The guard looked at them questioningly.
"I’ll get that one, then," Betty said, with a glimmer of renewed energy. "It’s worth a try."
"The six thirty-four?" the guard asked.
"Yes, that one."
"Are you sure?" Sami asked. She did not want Betty to go all the way to Gatwick only to miss the plane, forcing her to walk further with her heavy bag. She would be sent back to London Bridge, and she would have to find someone to help her all over again. It would be late and dark. The effort would be shattering. But then again, what if she made it?
"OK," Sami said. "OK, so, Betty, you just need to stay on this platform, and when you get on the train they might not announce Gatwick because it’s an unscheduled stop, but it will stop, and when you get to the airport you find the airline person and tell them to rush you through, OK? You say your flight’s about to leave and they have to rush you straight to the gate, you don’t have baggage, you might just make it. You tell them, OK?"
"All right," Betty said, standing a little straighter. "All right."
She would never make it, Sami thought. But maybe, just maybe, the flight would be delayed. And maybe she would find someone kind to help her. Then, even though this train was nowhere near fast enough, she might get to Berlin.
Sami had a vision of visiting the Kindertransport Museum with her mother in Vienna the year before.
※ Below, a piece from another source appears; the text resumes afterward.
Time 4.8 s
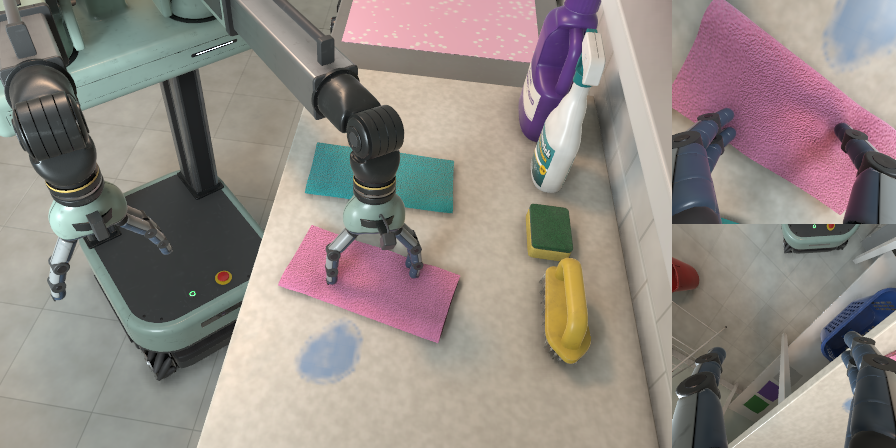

Eight decades earlier, Sami’s grandmother had been put on a train out of Poland to escape the Nazis. In the Vienna museum, she and her mother had stared at a photo of a Jewish child gazing earnestly into the camera, a crumpled sign pinned to her dress, reading: "My name is Margot. I am five years old. Please be good to me." There were thousands of Margots. Just children, packed onto trains fleeing the death camps, resting their hopes on an unscheduled stop.
"Aren’t you going with her?" the guard asked.
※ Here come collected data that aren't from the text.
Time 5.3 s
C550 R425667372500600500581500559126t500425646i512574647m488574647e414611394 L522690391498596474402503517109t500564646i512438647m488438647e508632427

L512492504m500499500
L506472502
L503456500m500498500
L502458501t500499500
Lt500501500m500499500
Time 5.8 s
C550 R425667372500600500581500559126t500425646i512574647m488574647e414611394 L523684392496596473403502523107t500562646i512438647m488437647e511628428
"Oh we don’t know each other," Betty said. "She’s just been helping me. She’s carried my bag and everything." She looked at Sami in mild disbelief.
"Do you want me to come with you?" Sami asked. She was tired, but she could go to the airport, it would be better than Betty having to miss her flight alone. "I’m coming with you."
"Oh no, no, thank you," Betty said.
"Are you sure?" Sami asked. With embarrassment, she realised she had begun to cry.
Betty looked at her in surprise. The guard cleared his throat.
"OK then," Sami said, touching her arm as she turned away. "Bye. Good luck." She was walking back towards the escalator when she heard a voice call out: "What’s your name?" and she turned, but her answer was drowned into oblivion by the noise of an express train rushing through the platform, lifting an old woman’s white hair into the air, moving so fast it would never stop.